I also explored the robots.txt of some websites like Wikipedia, Google, Youtube, and certain local pirate wiki -which doesn't have said file-. The Wikipedia file actually has comments for each set or restrictions explaining what are they for, or indications to not delete certain line, etc. -I guess the restriction management is also collaborative?- <3
On the other hand, I'm guessing there are ways to check for crawler behavior on your webpage or to detect unwanted interactions already happening?. I might research more about that later.
restricting AI crawlers from the whole website does sound rather tempting. Other than that I don't know what else I'd do.
That's more than enough for me!
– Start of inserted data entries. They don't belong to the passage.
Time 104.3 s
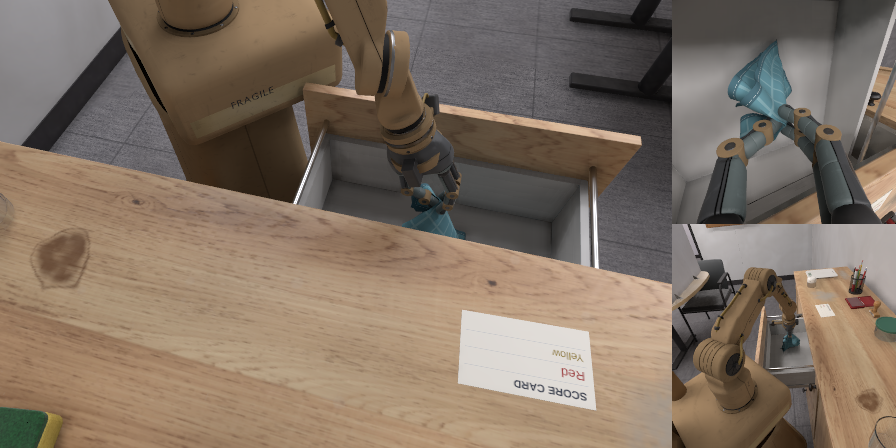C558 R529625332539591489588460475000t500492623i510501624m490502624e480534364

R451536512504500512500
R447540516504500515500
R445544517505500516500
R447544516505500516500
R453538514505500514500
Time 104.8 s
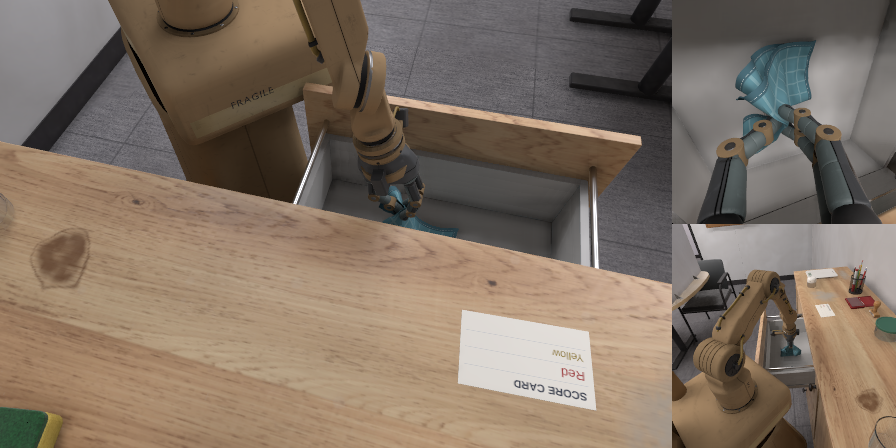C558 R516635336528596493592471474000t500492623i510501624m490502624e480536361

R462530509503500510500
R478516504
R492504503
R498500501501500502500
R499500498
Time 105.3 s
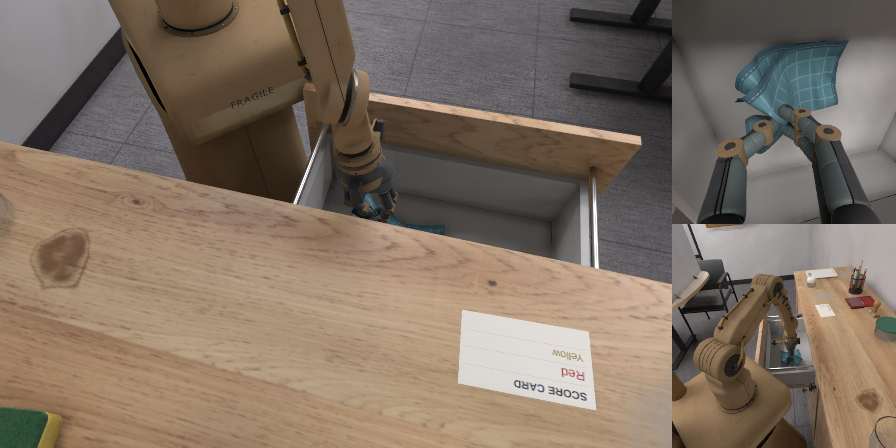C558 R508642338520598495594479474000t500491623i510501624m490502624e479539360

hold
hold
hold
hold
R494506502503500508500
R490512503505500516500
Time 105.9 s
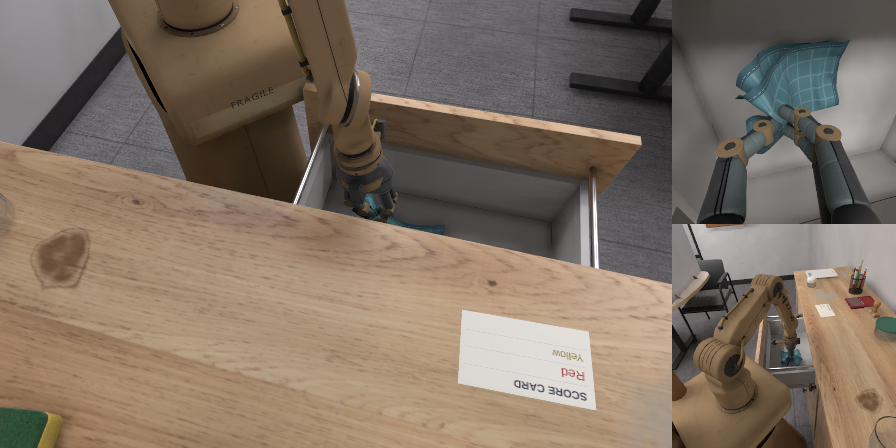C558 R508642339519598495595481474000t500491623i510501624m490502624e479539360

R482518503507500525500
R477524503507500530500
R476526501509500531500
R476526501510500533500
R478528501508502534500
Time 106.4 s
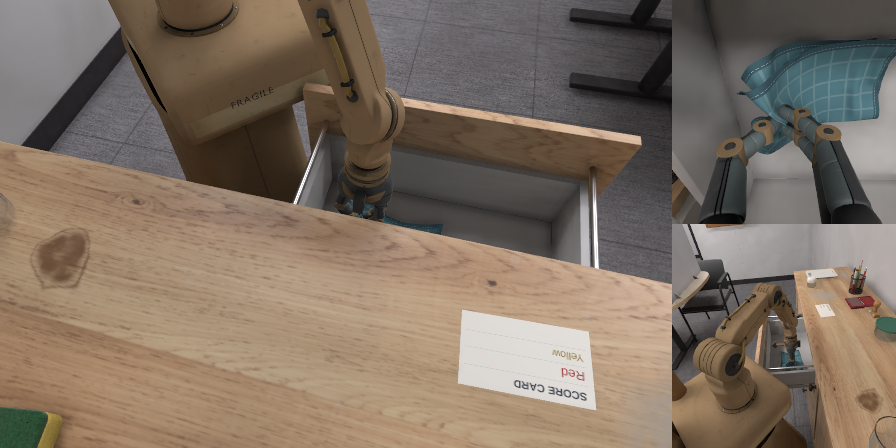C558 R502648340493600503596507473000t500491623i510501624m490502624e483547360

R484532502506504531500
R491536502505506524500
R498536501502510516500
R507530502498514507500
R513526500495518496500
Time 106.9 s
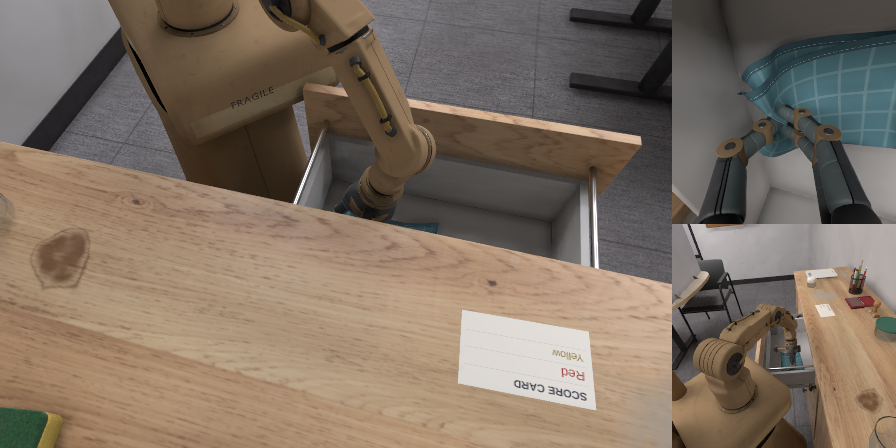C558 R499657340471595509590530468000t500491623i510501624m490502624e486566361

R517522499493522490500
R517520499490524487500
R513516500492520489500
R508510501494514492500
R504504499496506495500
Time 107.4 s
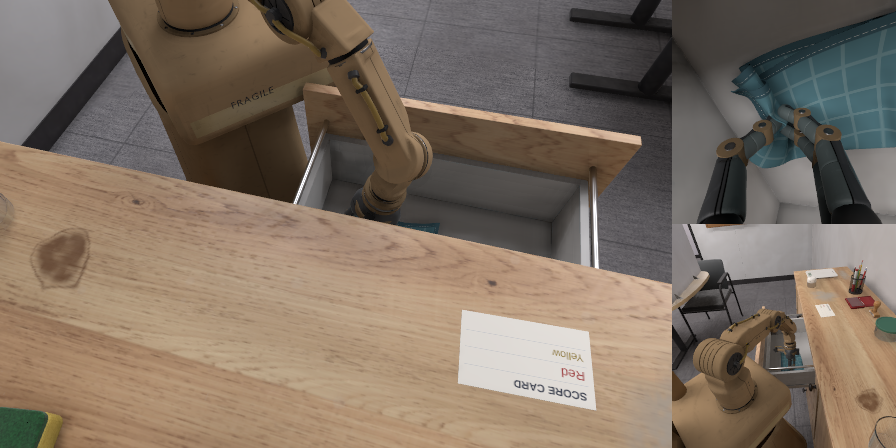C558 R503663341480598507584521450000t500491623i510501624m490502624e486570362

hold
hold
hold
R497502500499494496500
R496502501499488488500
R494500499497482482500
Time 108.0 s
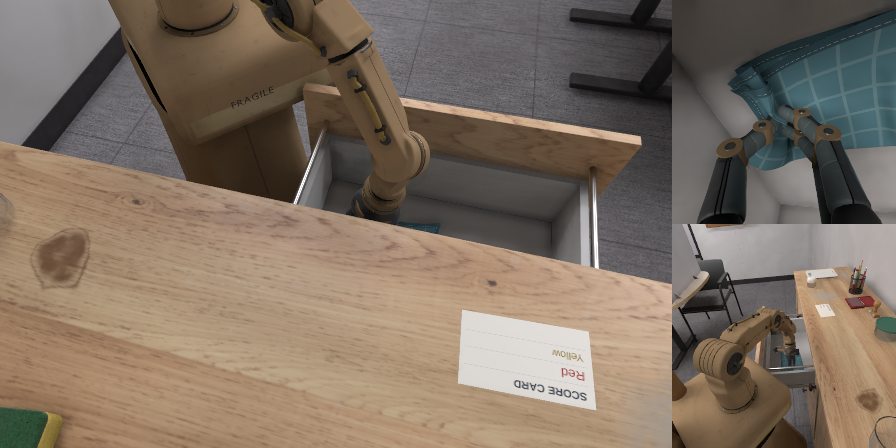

The idea was to do something very deployment-related while also learning a bit about web history ^^
The Wikipedia file actually has comments for each set or restrictions explaining what are they for, or indications to not delete certain line, etc. -I guess the restriction management is also collaborative?- <3
Awesome, I never thought of checking the wikipedia file! I assume the comments are for other sysadmins though, I don't think regular users have access to that
On the other hand, I'm guessing there are ways to check for crawler behavior on your webpage or to detect unwanted interactions already happening?. I might research more about that later.
Yes, but that would be for a sysadmin role and I think out of the scope of this project :P
And add a basic robots file.